Hence \( d(Tz,z)=0 \), so \(Tz=z\).
Step 6: (Uniqueness) Now, suppose that \(z,u\in X\) are two fixed points of \(T\) such that \(u\neq z\) and \( \alpha(z,u)\geq 1 \) or \( \eta(z,u)\leq 1 \). Therefore, we have
\begin{equation*}
d\left( Tz,Tu\right) =d\left( z,u\right) >0.
\end{equation*}
Applying (1) with \( x=z \) and \( y=u \), we have
\begin{equation*}
F \left( d\left( Tu,Tz\right)\right)-\tau \geq F \left( M\left( z,u\right)\right),
\end{equation*}
where
\begin{equation*}
M\left( z,u\right) =min \left\{d\left( z,u\right),d\left(z,Tz\right),d\left( u,Tu\right),d\left( z,Tu\right)\right\} =d\left(z,u\right).
\end{equation*}
Therefore, we have
\begin{equation*}
F \left( d\left( z,u\right)\right) >F\left( d\left( u,z\right)\right)-\tau \geq F \left( d\left( z,u\right)\right).
\end{equation*}
It is a contradiction. Therefore \(u=z\).
Theorem 2.
Let \(\alpha ,\eta \) : \(X\times X\rightarrow \mathbb{R}^{+}\) be two function and let \(\left( X,d\right) \) be a \(\left( \alpha,\eta \right) -\)complete rectangular metric space. Let \(T:X\rightarrow X\) be a bijective mapping satisfying the following conditions:
- (i) \(T^{-1}\) is a triangular \(\left( \alpha ,\eta \right) \)-admissible mapping;
- (ii) \(T\) is a generalized \(\left( \alpha ,\eta \right) -F\)-expansive mapping ;
- (iii) \(\alpha \left( z,T^{-1}z\right) \geq 1\) or \(\eta \left(z,T^{-1}z\right) \leq 1,\) for all \(z\in \) Fix \(\left( T\right) .\)

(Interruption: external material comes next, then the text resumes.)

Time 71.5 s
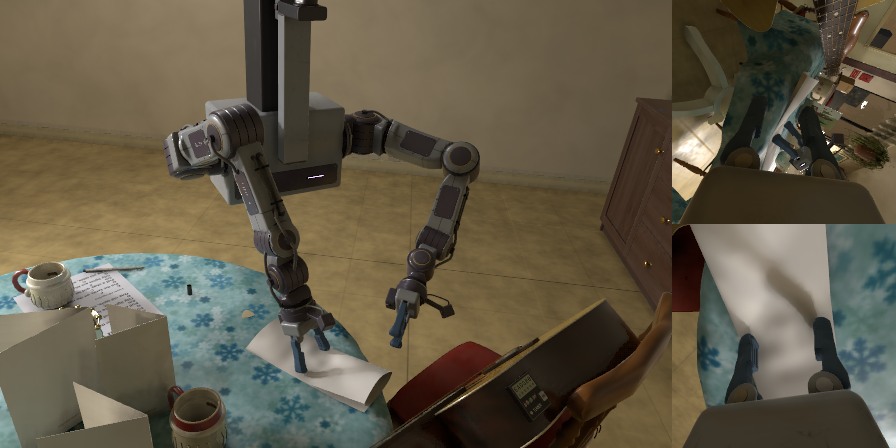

Then \(\ T\) has a fixed point.
Proof.
Let \(z\) \(\in \) Fix \(\left( T^{n}\right) \) for some fixed \(n>1\). As \(\alpha
\left( z,T^{-1}z\right) \geq 1\) or \(\eta \left( z,T^{-1}z\right) \leq 1\) and \(T^{-1}\)
is a triangular \(\left( \alpha ,\eta \right) \)-admissible mapping, then
\begin{equation*}
\alpha \left( T^{-1}z,T^{-2}z\right) \geq 1 \text{ or } \eta \left( T^{-2}z,T^{-1}z\right)\leq 1.
\end{equation*}
Continuing this process, we have
\begin{equation*}
\alpha \left( T^{-n}z,T^{-n-1}z\right) \geq 1\text{ or }\eta \left(
T^{-n}z,T^{-n-1}z\right) \leq 1,
\end{equation*}
for all \(n\in \mathbb{N}\).
By \(\left( T3\right)\) and \(\left( T4\right),\) we get
\begin{equation*}
\alpha \left( T^{-m}z,T^{-n}z\right) \geq 1\text{ or }\eta \left(
T^{-m}z,T^{-n}z\right) \leq 1,\text{ }\forall \text{ }m,n\in \mathbb{N},\text{ }n\neq m.
\end{equation*}
Since \( T \) is a bijective mapping, then \( T^{-n}z=z=T^{n}z \) for all \(n\in\mathbb{N} \) and \( z\in \) Fix \(\left( T\right)\). Therefore,
\begin{equation*}
\alpha \left( T^{m}z,T^{n}z\right) \geq 1\text{ or }\eta \left(
T^{m}z,T^{n}z\right) \leq 1,\text{ }\forall \text{ }m,n\in \mathbb{N},\text{ }n\neq m.
\end{equation*}
Assume that \(z\notin \) Fix \(\left( T\right) ,\) i.e. \(d\left( z,Tz\right) >0.\) Then, we have
\begin{equation*}
d\left( z,Tz\right) =d\left( T^{n}z,Tz\right) =d\left( TT^{n-1}z,Tz\right).
\end{equation*}
Applying (1) with \(x=z \) and \(y= T^{n-1}z \), we obtain
\begin{equation*}
F\left( d\left( z,Tz\right)\right)-\tau= F\left( d\left( TT^{n-1}z,Tz\right)\right)-\tau \geq F \left(M\left( T^{n-1}z,z\right)\right),
\end{equation*}
where
\begin{equation}\label{3.27}
M\left( T^{n-1}z,z\right)=\min\left\lbrace d\left(z,T^{n-1}z\right), d\left( z,Tz\right), d\left( T^{n-1}z,TT^{n-1}z\right), d\left( T^{n-1}z,Tz\right) \right\rbrace.
\end{equation}
(27)
Letting \( n\rightarrow\infty \) in (27), we obtain
\begin{equation*}
\lim\limits_{n \rightarrow +\infty}M\left( T^{n-1}z,z\right) =d\left( z,Tz\right)
\end{equation*}
Now, using \(\left( F_{3}\right)\), we get
\begin{equation*}
F\left( d\left( z,Tz\right) \right)-\tau \geq F\left( d\left( z,Tz\right) \right).
\end{equation*}
It is a contradiction. Then \( z\in Fix(T)\).
Example 1.
Let \( X=\left[1,+\infty \right[ \) and \( d:X\times X\rightarrow \left[0,+\infty \right[\) define by
\begin{equation*}
d\left( x,y\right) = \vert x-y\vert.
\end{equation*}
Then \( (X,d) \) is a metric space and rectangular metric space.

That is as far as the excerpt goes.